PREFACE
On the evening of April 20, 1959, an astronomer committed suicide in Dade County Park, Florida. Inhaling automobile exhaust fumes, which he had introduced from the tail pipe through a hose into his station wagon, he died in the same academic obscurity in which he had lived, unheralded and almost unrecognized in his discipline.
Ironically, the scientists only public recognition had come from lay people, who had read his series of four books about unidentified flying objects.
Morris K. Jessups first book, The Case For the UFO, had tended to alienate him from his colleagues, though it came and went with relatively few sales. Its publisher sold it off to second-hand bookstores at $1.00 each. Today it brings $25.00 or better per copy, if you can find one.
It was a paperback edition of the same book, published in 1955 by Bantam Books that enmeshed Jessup in one of the most bizarre mysteries in UFO history. An annotated reprint of the paperback was laboriously typed out on offset stencils and printed in a very small run by a Garland, Texas manufacturing company which produced equipment for the military.

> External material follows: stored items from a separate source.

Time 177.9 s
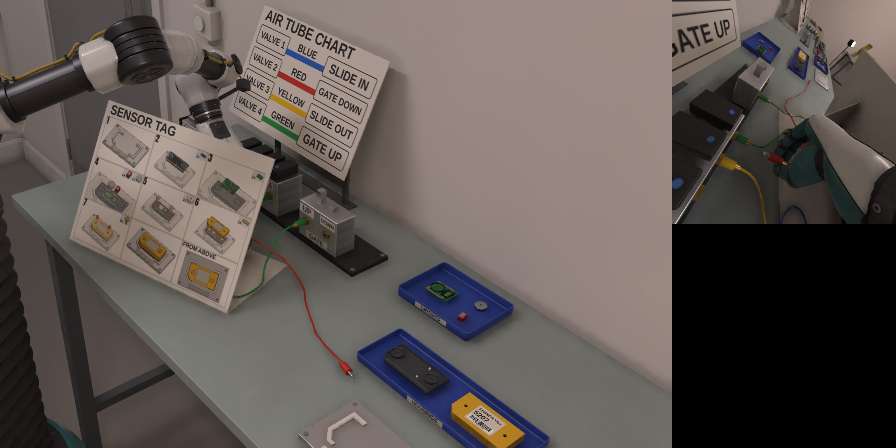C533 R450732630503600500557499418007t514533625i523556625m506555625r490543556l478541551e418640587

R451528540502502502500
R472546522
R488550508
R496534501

Each page was run through the small office duplicator twice, once with black ink for the regular text of the book, then once again with red ink, the latter reproducing the mysterious annotations by three men, who may have been gypsies, hoaxters, or space people living among men. The spiral bound 8 X 11 volume, containing more that 200 pages, became known as The Annotated Edition. The reprint quickly became legend. A few civilian UFO enthusiasts claimed to have seen copies, and it was rumored that a few close associates of the late Mr. Jessup possessed copies. Many people claimed it simply had never existed.
Because you are now holding a virtually exact facsimile of The Annotated Edition in your hands, it is most obvious that the book existed. But the big mystery still remains: why did a Government contractor go to so much trouble to reprint a book that had been rejected by the scientific community, and further to include mysterious letters to the author and even more bizarre annotations? And with this mystery goes the suspicion that the book may have been printed by the manufacturer at the request of the military, which implies Government interest in some of the weirdest aspects of Flying Saucer study.
Jessups Background
Not much detail is known of Jessups life before he emerged as one of the early writers on UFOs, mainly because nobody has taken the trouble to do the needed research. Probably the most that Ufology knows about him prior to his involvement with flying saucers is contained on the jacket flap of his first book.
He is described as having been an instructor in astronomy and mathematics at the University of Michigan and Drake University. The Jacket copy also notes that Jessup completed his thesis for the doctorate degree in astro-physics at the University of Michigan, though it does not state whether on not he was awarded the actual degree. In the academic business, usually the thesis is the thing that comes last, and is the final step in the awarding of the doctorate degree.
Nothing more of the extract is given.